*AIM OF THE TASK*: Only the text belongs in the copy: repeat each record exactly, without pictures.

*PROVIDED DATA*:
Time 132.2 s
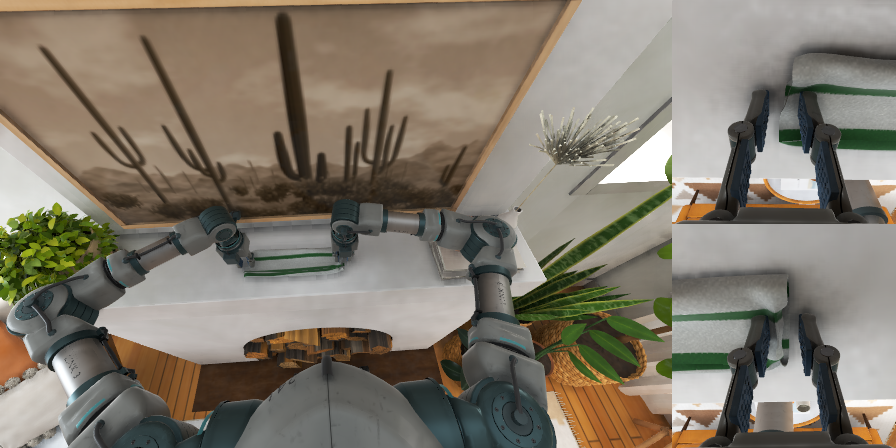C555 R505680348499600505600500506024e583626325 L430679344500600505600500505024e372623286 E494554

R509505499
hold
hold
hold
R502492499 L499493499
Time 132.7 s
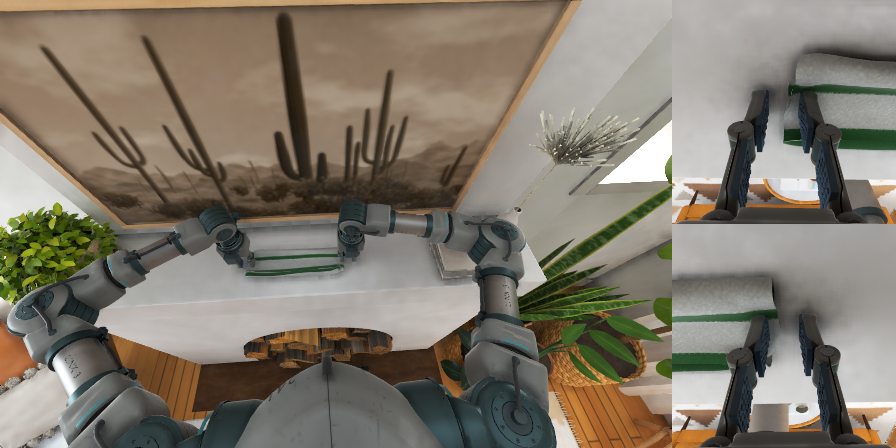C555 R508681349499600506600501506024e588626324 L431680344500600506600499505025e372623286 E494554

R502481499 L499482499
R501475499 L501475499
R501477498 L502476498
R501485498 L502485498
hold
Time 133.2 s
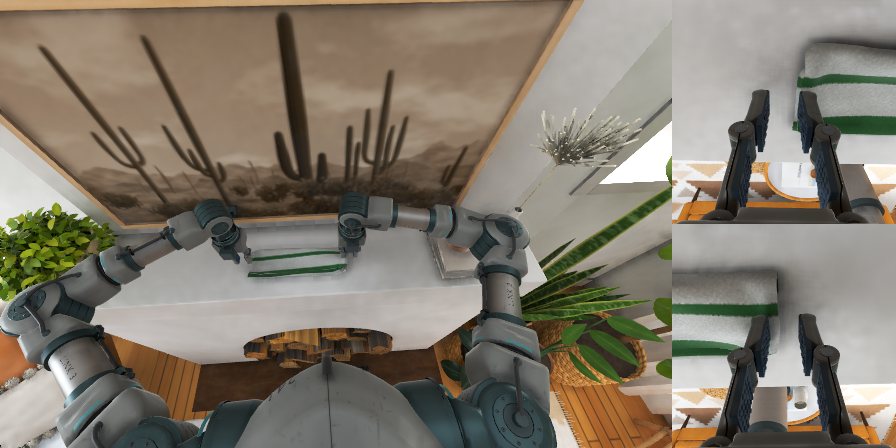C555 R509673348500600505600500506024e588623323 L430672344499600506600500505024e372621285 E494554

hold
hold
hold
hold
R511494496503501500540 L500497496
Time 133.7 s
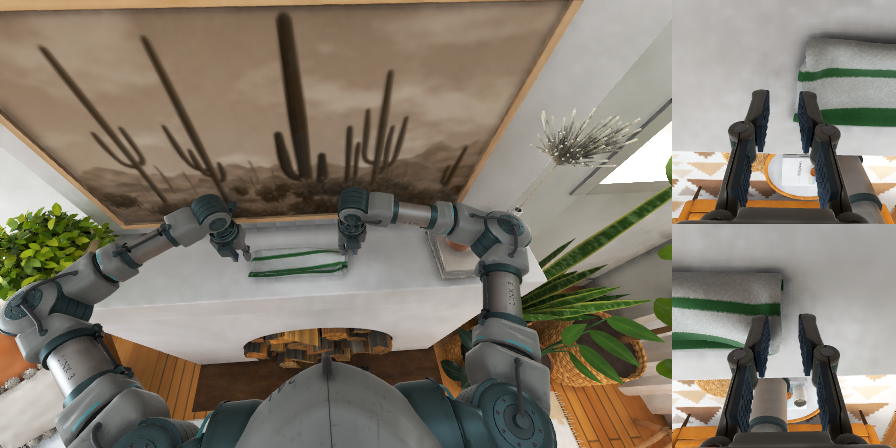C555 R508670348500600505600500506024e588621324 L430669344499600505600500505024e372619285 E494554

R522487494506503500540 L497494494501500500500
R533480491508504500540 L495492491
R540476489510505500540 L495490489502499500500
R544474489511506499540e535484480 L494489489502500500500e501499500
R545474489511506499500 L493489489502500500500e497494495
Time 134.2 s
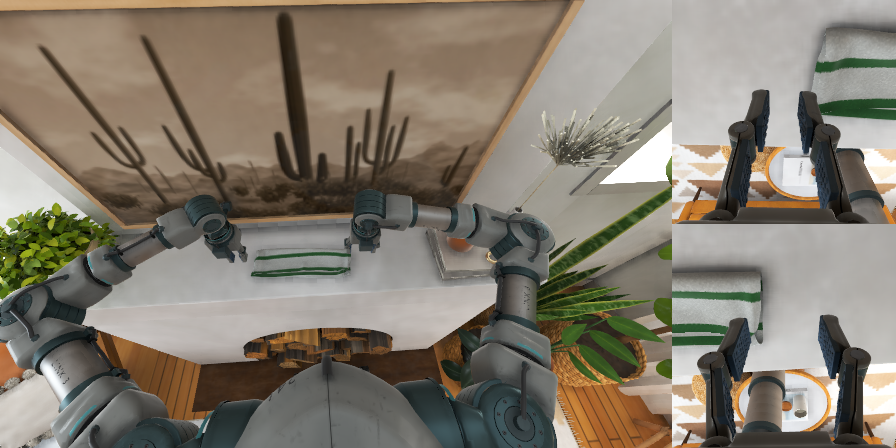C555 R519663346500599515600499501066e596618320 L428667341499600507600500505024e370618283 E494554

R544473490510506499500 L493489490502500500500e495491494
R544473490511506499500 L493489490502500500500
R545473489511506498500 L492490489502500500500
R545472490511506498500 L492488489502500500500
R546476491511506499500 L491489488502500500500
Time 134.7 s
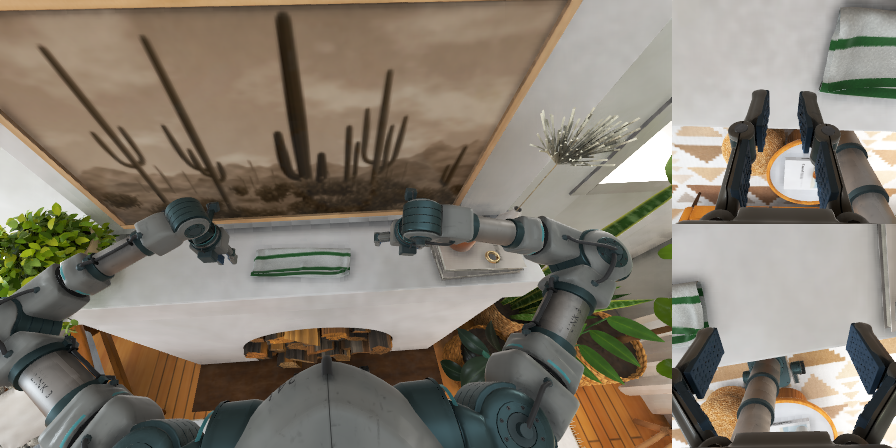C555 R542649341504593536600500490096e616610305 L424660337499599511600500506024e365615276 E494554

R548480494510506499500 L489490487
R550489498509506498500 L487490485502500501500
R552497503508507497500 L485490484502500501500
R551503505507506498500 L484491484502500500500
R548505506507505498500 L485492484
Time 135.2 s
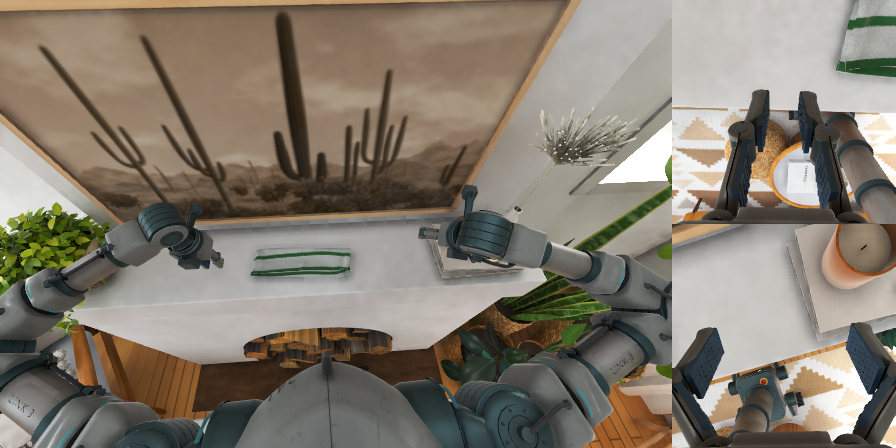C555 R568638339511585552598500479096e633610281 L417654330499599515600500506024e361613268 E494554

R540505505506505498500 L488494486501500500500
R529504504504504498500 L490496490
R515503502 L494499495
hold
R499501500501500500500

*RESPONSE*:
Time 132.2 s
C555 R505680348499600505600500506024e583626325 L430679344500600505600500505024e372623286 E494554

R509505499
hold
hold
hold
R502492499 L499493499
Time 132.7 s
C555 R508681349499600506600501506024e588626324 L431680344500600506600499505025e372623286 E494554

R502481499 L499482499
R501475499 L501475499
R501477498 L502476498
R501485498 L502485498
hold
Time 133.2 s
C555 R509673348500600505600500506024e588623323 L430672344499600506600500505024e372621285 E494554

hold
hold
hold
hold
R511494496503501500540 L500497496
Time 133.7 s
C555 R508670348500600505600500506024e588621324 L430669344499600505600500505024e372619285 E494554

R522487494506503500540 L497494494501500500500
R533480491508504500540 L495492491
R540476489510505500540 L495490489502499500500
R544474489511506499540e535484480 L494489489502500500500e501499500
R545474489511506499500 L493489489502500500500e497494495
Time 134.2 s
C555 R519663346500599515600499501066e596618320 L428667341499600507600500505024e370618283 E494554

R544473490510506499500 L493489490502500500500e495491494
R544473490511506499500 L493489490502500500500
R545473489511506498500 L492490489502500500500
R545472490511506498500 L492488489502500500500
R546476491511506499500 L491489488502500500500
Time 134.7 s
C555 R542649341504593536600500490096e616610305 L424660337499599511600500506024e365615276 E494554

R548480494510506499500 L489490487
R550489498509506498500 L487490485502500501500
R552497503508507497500 L485490484502500501500
R551503505507506498500 L484491484502500500500
R548505506507505498500 L485492484
Time 135.2 s
C555 R568638339511585552598500479096e633610281 L417654330499599515600500506024e361613268 E494554

R540505505506505498500 L488494486501500500500
R529504504504504498500 L490496490
R515503502 L494499495
hold
R499501500501500500500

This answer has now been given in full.